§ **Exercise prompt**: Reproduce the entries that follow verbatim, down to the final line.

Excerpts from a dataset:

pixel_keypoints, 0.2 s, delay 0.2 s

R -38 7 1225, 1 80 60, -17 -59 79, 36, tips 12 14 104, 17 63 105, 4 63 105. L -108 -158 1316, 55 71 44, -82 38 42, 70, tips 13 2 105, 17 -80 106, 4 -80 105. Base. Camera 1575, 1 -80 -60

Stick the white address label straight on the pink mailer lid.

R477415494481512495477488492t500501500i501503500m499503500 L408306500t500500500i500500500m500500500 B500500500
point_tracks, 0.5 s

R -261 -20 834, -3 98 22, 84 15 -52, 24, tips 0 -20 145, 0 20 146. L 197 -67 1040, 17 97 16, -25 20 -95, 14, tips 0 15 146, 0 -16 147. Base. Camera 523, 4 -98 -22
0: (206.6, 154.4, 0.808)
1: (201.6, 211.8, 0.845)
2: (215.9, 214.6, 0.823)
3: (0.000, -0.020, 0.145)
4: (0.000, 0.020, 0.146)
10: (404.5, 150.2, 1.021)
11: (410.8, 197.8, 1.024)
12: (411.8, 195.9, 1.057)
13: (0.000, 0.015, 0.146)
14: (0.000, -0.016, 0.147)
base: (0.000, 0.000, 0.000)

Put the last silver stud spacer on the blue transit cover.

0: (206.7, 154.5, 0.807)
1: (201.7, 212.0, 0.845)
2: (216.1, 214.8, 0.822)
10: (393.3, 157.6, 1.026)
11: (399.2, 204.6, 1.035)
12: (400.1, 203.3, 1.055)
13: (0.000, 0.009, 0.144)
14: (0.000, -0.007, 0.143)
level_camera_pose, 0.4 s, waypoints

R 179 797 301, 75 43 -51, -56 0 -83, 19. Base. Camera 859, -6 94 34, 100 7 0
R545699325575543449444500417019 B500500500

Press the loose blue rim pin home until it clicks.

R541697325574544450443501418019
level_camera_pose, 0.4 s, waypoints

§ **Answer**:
pixel_keypoints, 0.2 s, delay 0.2 s

R -38 7 1225, 1 80 60, -17 -59 79, 36, tips 12 14 104, 17 63 105, 4 63 105. L -108 -158 1316, 55 71 44, -82 38 42, 70, tips 13 2 105, 17 -80 106, 4 -80 105. Base. Camera 1575, 1 -80 -60

Stick the white address label straight on the pink mailer lid.

R477415494481512495477488492t500501500i501503500m499503500 L408306500t500500500i500500500m500500500 B500500500
point_tracks, 0.5 s

R -261 -20 834, -3 98 22, 84 15 -52, 24, tips 0 -20 145, 0 20 146. L 197 -67 1040, 17 97 16, -25 20 -95, 14, tips 0 15 146, 0 -16 147. Base. Camera 523, 4 -98 -22
0: (206.6, 154.4, 0.808)
1: (201.6, 211.8, 0.845)
2: (215.9, 214.6, 0.823)
3: (0.000, -0.020, 0.145)
4: (0.000, 0.020, 0.146)
10: (404.5, 150.2, 1.021)
11: (410.8, 197.8, 1.024)
12: (411.8, 195.9, 1.057)
13: (0.000, 0.015, 0.146)
14: (0.000, -0.016, 0.147)
base: (0.000, 0.000, 0.000)

Put the last silver stud spacer on the blue transit cover.

0: (206.7, 154.5, 0.807)
1: (201.7, 212.0, 0.845)
2: (216.1, 214.8, 0.822)
10: (393.3, 157.6, 1.026)
11: (399.2, 204.6, 1.035)
12: (400.1, 203.3, 1.055)
13: (0.000, 0.009, 0.144)
14: (0.000, -0.007, 0.143)
level_camera_pose, 0.4 s, waypoints

R 179 797 301, 75 43 -51, -56 0 -83, 19. Base. Camera 859, -6 94 34, 100 7 0
R545699325575543449444500417019 B500500500

Press the loose blue rim pin home until it clicks.

R541697325574544450443501418019
level_camera_pose, 0.4 s, waypoints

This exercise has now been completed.